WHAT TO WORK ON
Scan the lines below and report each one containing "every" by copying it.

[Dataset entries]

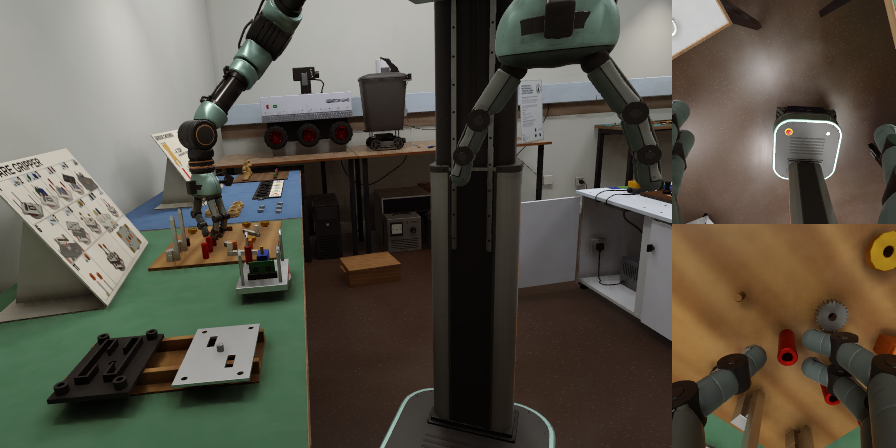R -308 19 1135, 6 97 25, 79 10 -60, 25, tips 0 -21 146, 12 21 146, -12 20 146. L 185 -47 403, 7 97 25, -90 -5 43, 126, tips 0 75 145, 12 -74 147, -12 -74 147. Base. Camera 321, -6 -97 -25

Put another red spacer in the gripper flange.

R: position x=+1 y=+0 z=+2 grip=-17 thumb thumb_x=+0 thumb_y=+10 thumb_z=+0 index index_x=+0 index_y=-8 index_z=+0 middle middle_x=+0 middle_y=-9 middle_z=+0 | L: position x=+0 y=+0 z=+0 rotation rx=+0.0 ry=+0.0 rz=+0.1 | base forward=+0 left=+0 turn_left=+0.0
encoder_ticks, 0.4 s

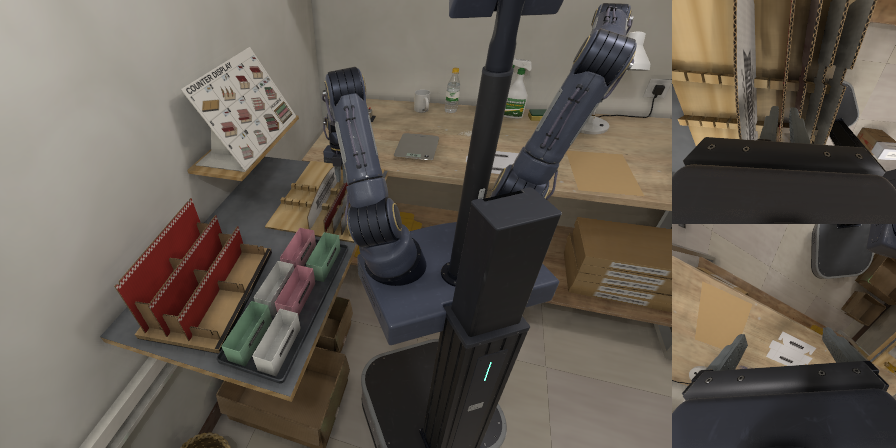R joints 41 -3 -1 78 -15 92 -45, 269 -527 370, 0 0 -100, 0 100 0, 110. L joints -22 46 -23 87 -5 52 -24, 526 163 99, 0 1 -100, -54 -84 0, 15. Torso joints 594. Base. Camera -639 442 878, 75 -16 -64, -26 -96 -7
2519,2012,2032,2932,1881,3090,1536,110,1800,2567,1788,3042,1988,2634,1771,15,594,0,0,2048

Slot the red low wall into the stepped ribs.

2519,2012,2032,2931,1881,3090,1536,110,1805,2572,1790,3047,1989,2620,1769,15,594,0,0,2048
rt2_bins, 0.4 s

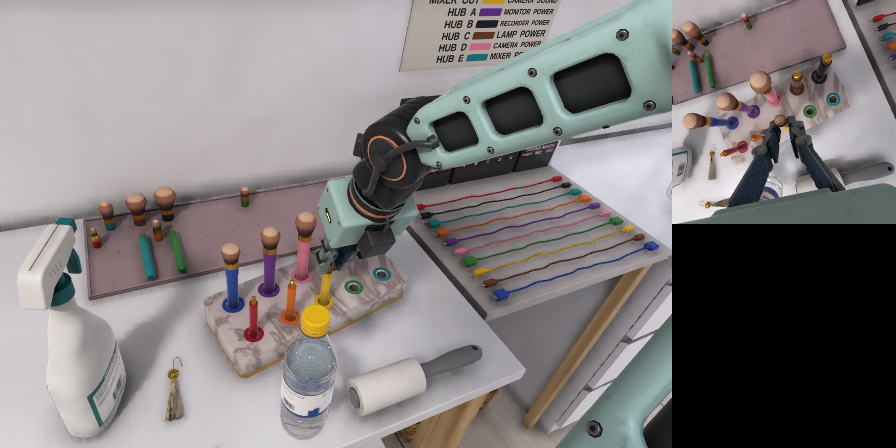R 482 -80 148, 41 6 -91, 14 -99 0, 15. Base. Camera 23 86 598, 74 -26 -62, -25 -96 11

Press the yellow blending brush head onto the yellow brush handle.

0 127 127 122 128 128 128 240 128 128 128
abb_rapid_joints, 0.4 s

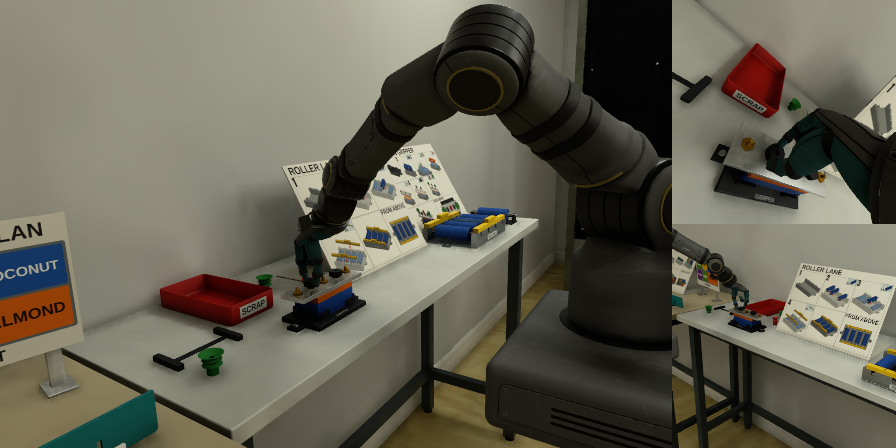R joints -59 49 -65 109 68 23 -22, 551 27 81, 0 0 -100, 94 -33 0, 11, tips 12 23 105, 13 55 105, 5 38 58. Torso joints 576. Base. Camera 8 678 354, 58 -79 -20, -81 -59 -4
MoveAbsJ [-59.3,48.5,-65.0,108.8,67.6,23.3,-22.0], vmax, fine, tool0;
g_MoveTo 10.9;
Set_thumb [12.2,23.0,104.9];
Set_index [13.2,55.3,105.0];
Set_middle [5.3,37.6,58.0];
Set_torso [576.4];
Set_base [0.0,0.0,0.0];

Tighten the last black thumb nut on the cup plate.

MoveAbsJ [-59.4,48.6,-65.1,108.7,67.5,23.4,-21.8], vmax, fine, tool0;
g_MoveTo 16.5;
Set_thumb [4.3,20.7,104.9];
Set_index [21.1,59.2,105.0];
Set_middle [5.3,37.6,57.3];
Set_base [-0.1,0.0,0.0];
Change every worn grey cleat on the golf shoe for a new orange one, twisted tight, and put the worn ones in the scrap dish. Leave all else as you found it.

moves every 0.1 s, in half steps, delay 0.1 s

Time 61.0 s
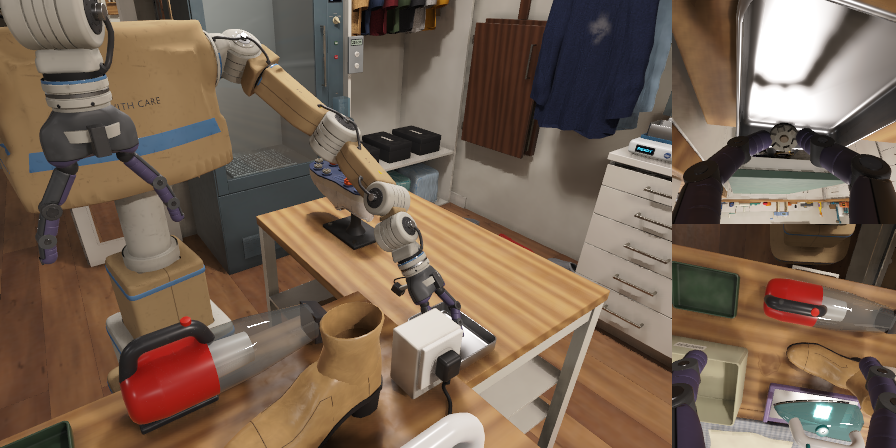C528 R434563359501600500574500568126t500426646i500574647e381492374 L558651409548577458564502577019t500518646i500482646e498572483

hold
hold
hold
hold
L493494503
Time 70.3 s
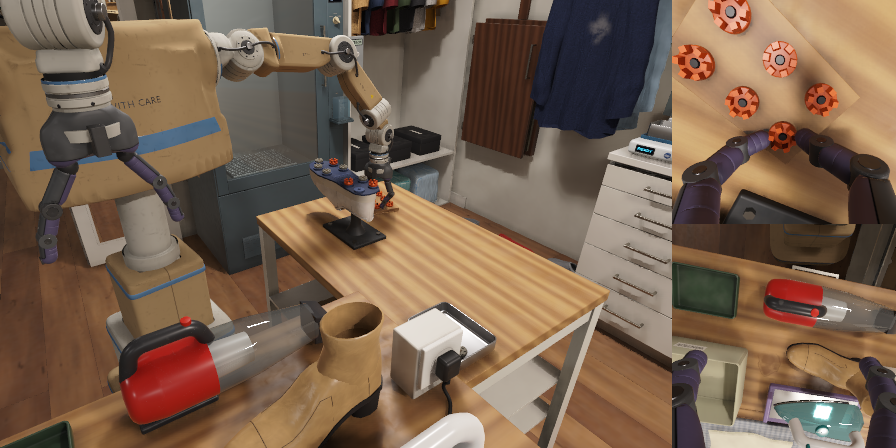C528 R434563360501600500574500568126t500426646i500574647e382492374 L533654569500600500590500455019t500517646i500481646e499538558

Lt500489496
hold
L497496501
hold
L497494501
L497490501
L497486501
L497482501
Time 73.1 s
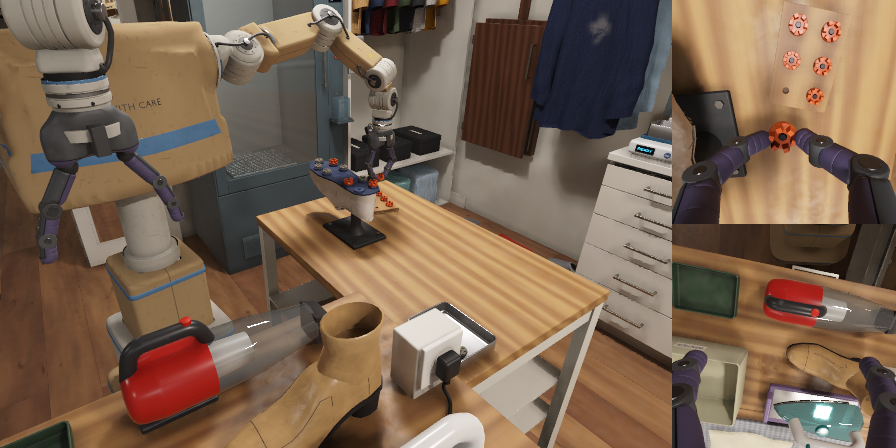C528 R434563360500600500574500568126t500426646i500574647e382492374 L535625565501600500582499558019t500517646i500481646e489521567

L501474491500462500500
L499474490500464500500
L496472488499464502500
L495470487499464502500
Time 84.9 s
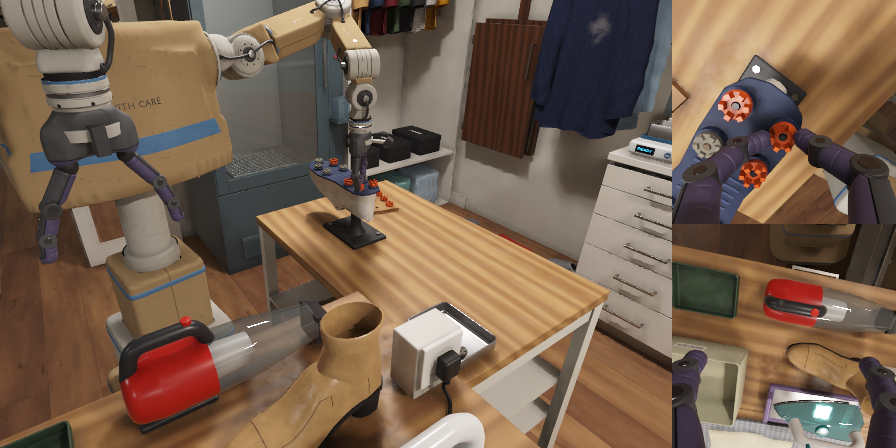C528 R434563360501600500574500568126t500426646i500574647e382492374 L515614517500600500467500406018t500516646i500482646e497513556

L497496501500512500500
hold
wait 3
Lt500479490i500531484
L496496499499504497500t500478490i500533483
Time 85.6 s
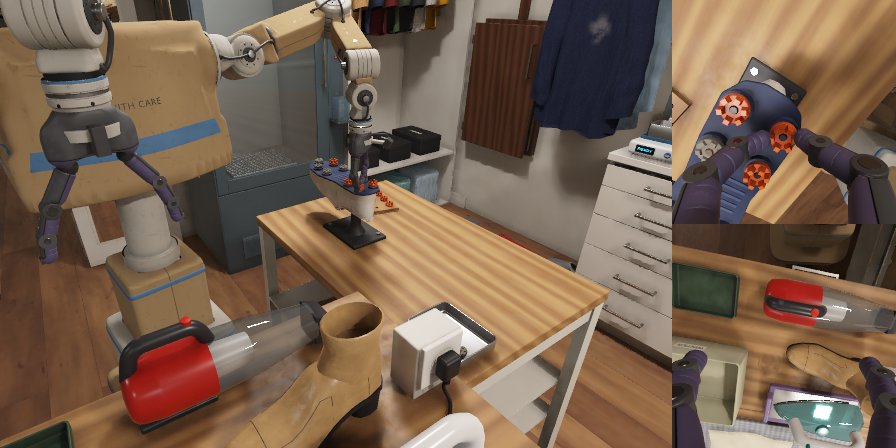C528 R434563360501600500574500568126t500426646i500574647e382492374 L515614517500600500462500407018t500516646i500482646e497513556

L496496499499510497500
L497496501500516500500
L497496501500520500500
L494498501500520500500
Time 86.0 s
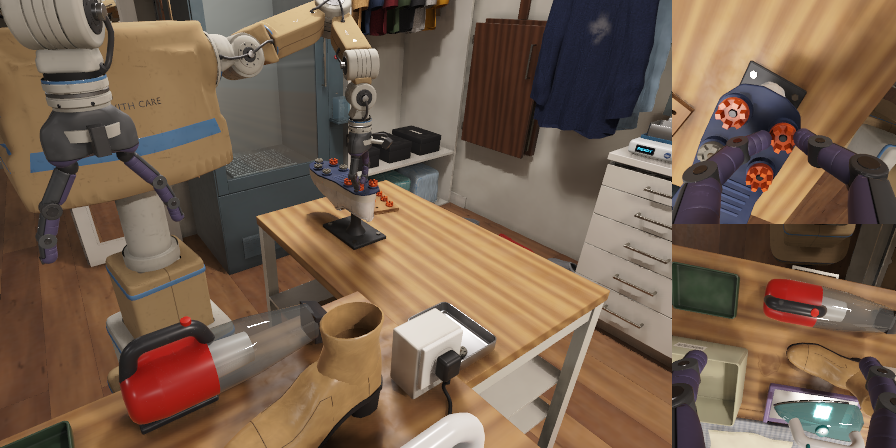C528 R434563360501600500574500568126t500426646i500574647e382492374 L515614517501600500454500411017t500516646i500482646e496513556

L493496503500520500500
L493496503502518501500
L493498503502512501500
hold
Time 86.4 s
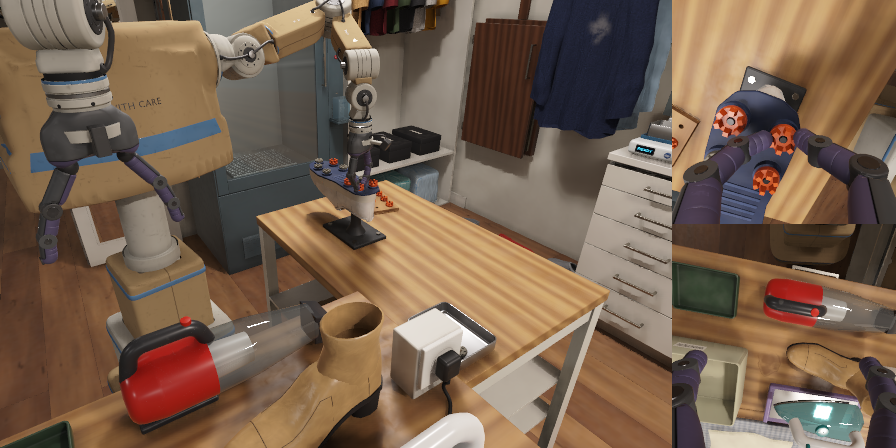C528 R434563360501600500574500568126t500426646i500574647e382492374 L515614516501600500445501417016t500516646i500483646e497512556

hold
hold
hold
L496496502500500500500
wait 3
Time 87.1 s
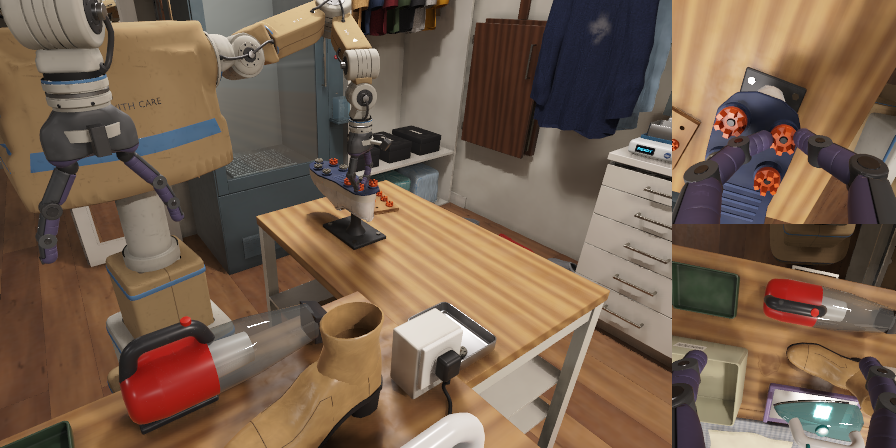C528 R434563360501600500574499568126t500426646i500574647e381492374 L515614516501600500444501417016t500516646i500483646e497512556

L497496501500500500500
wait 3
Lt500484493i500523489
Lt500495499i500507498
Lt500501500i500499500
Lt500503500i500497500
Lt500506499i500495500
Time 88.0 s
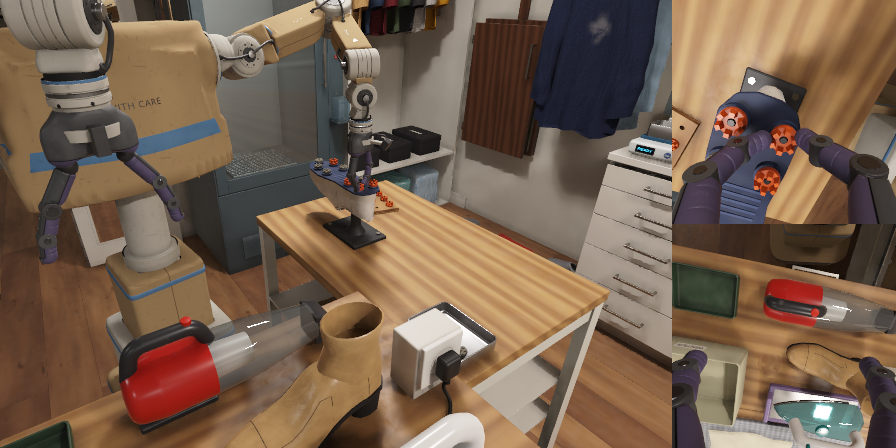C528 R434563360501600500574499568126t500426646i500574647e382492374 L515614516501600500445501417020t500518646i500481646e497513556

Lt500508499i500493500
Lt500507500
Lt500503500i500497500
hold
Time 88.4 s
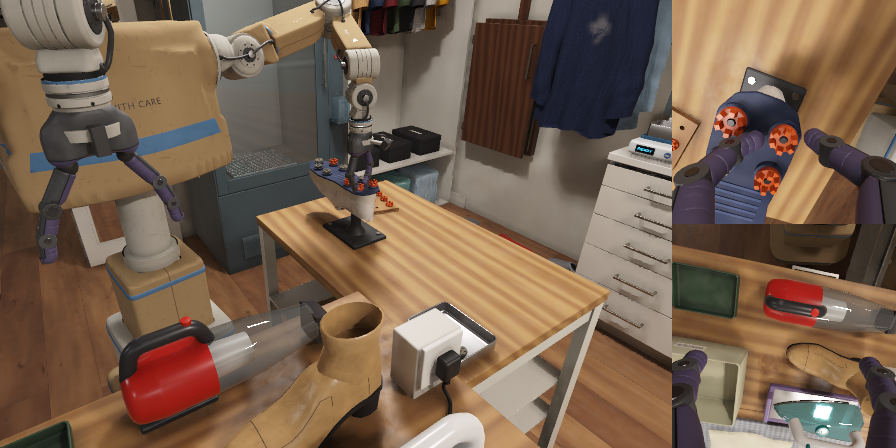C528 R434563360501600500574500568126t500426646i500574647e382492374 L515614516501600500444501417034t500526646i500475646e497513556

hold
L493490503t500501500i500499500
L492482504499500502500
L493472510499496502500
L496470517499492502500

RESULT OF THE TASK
Change every worn grey cleat on the golf shoe for a new orange one, twisted tight, and put the worn ones in the scrap dish. Leave all else as you found it.
moves every 0.1 s, in half steps, delay 0.1 s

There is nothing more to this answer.